Es gab also die geringe Hoffnung, dass Sargons Seeschlange irgendwo in einem Omentext verzeichnet ist. Gefunden habe ich ihn allerdings – und das aus gutem Grund – nicht.

Ein reales Ter oder eine astronomische Seeschlange?

Es gibt zahllose Texte und Mythen über Drachen in Assur, von denen einige als Bewohner des Meeres gedacht wurden. Hierzu gehört etwa labbu, ein riesiger Drache, der aus dem Meer kam.[47] Seine wahrhaft gigantische Länge wurde mit 500 Kilometern angegeben![48] Das Wort labbu bedeutet Löwe. Weitere mit dem Meer assoziierte Schlangen/Drachen finden sich in der Enūma-Elîš-Tradition (s.o.), doch auch hier handelt es sich um einen mythischen, keinen historischen Kontext.
Was aber könnte ein Seeschlangenbericht Sargons beschreiben, sollte es ihn tatsächlich gegeben haben? Man glaubte in Assyrien, dass eine riesige Schlange Stürme erzeuge – Sargons Seeschlange könnte nur eine poetische Metapher für ein Unwetter auf dem Weg nach Zypern gewesen sein.[49]

Wettergott kämpft gegen Schlange. Relief aus Arslantepe, neo-hethitisch (850–800 v. Chr.). Museum of Anatolian Civilizations, Ankara.
(© JoJan, Wikimedia Commons)

Eine Seeschlange war im Nahen Osten vor allem den westsemitischen Völkern bekannt.

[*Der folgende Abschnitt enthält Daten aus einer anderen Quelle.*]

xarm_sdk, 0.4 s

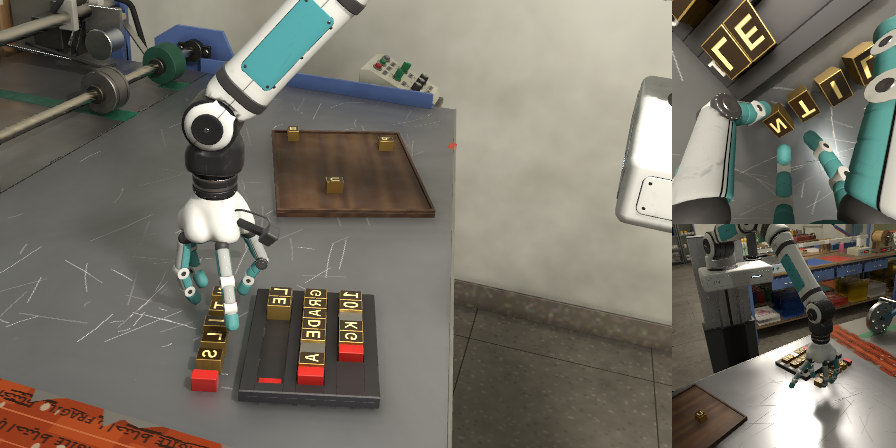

In der Bibel ist dies der Leviathan,[50] der auf den kanaanitischen Lotan/Litanu zurückgeht. Im Ba’al-Zyklus aus dem bronzezeitlichen Stadtstaat Ugarit, gelegen an der Mittelmeerküste gegenüber Zypern, ist dieser als „die sich windende Schlange, die Mächtige mit den sieben Köpfen“[51] bekannt.      
Schlangen und Drachen (und die Assyrer klassifizierten zahlreiche Arten) waren auch Sternbilder am Himmel.[52] Vielleicht gibt es einen antiken Text, der besagt, dass Sargon II. auf seiner – wohl doch fiktiven – Fahrt nach Zypern an der „Seeschlange“ vorbeisegelte oder dass „die Seeschlange“ sich vor ihm aus dem Meer hob, womit aber nicht unser Fabeltier, sondern ein Sternbild gemeint war.      
Aber das ist nur eine Vermutung, eine Hoffnung gar. Weder in den umfangreichen Texten Sargons II. noch in den mythischen Aufzeichnungen über Sargon von Akkad wird eine Seeschlange erwähnt. Die Omentexte Sargons II., die ich einsehen konnte, gehen nicht auf Fabeltiere ein. Altorientalisten bezweifeln, dass Sargon der Große und Sargon II. je nach Zypern fuhren.    
Es schien, als sei Heuvelmans einer Ente aufgesessen, oder er habe eine unklare Formulierung (eventuell astronomischer Natur) falsch verstanden. Man kann (und muss) ihm mangelnde Recherche vorwerfen – fest aber stand, dass keine Seeschlangensichtung Sargons bekannt ist.

Die wirkliche Quelle

Sargons „Schlange“ von Khorsabad in der Darstellung John Ashtons

All diese Überlegungen zu einer Erklärung sind jedoch gegenstandslos – sie haben nichts mit Sargons angeblicher Seeschlange zu tun. Schließlich entdeckte ich die wahre Geschichte dieser Sichtung noch, und das, während ich ein ganz anderes Thema recherchierte. Ich stieß zufällig in A. C. Oudemans (1892) klassischer und monumentaler Studie über die Seeschlange auf seine Zusammenfassung eines Buchs von John Ashton.
Und – wie es scheint – war dieser John Ashton der erste, der ein Treffen Sargons mit einer Seeschlange behauptete. In seinem Buch Curious Ceatures in Zoology[53] beschäftigt er sich 1889 mit einer Vielzahl von Legenden über reale und imaginäre Tiere, darunter auch die Seeschlange. Er eröffnet das betreffende Kapitel mit der Nachzeichnung eines aalartigen Tieres auf einem Relief aus Khorsabad[54], das Bestandteil einer Darstellung von Sargons Fahrt nach Zypern sei: „On the antiquity of the belief in the Sea-Serpent there can be no doubt, for it is represented on the walls of the Assyrian palace of Khorsabad, more than once, in the sculpture representing the voyage of Sargon to Cyprus.“       
Nur wenige Zeilen spatter widerspricht sich Ashton selbst: „These […] were doubtless marine snakes, which are still in existence, and are found in the Indian Ocean.”  
Ashtons Bleistiftskizze des Reliefs zeigt ein schlangenartiges Tier mit großen, rautenförmigen Schuppen und einem länglichen, erhobenen Kopf. Die gespaltene Zunge im Maul, die auf assyrischen Bildern gewöhnlich ein Tier als Schlange identifiziert, fehlt.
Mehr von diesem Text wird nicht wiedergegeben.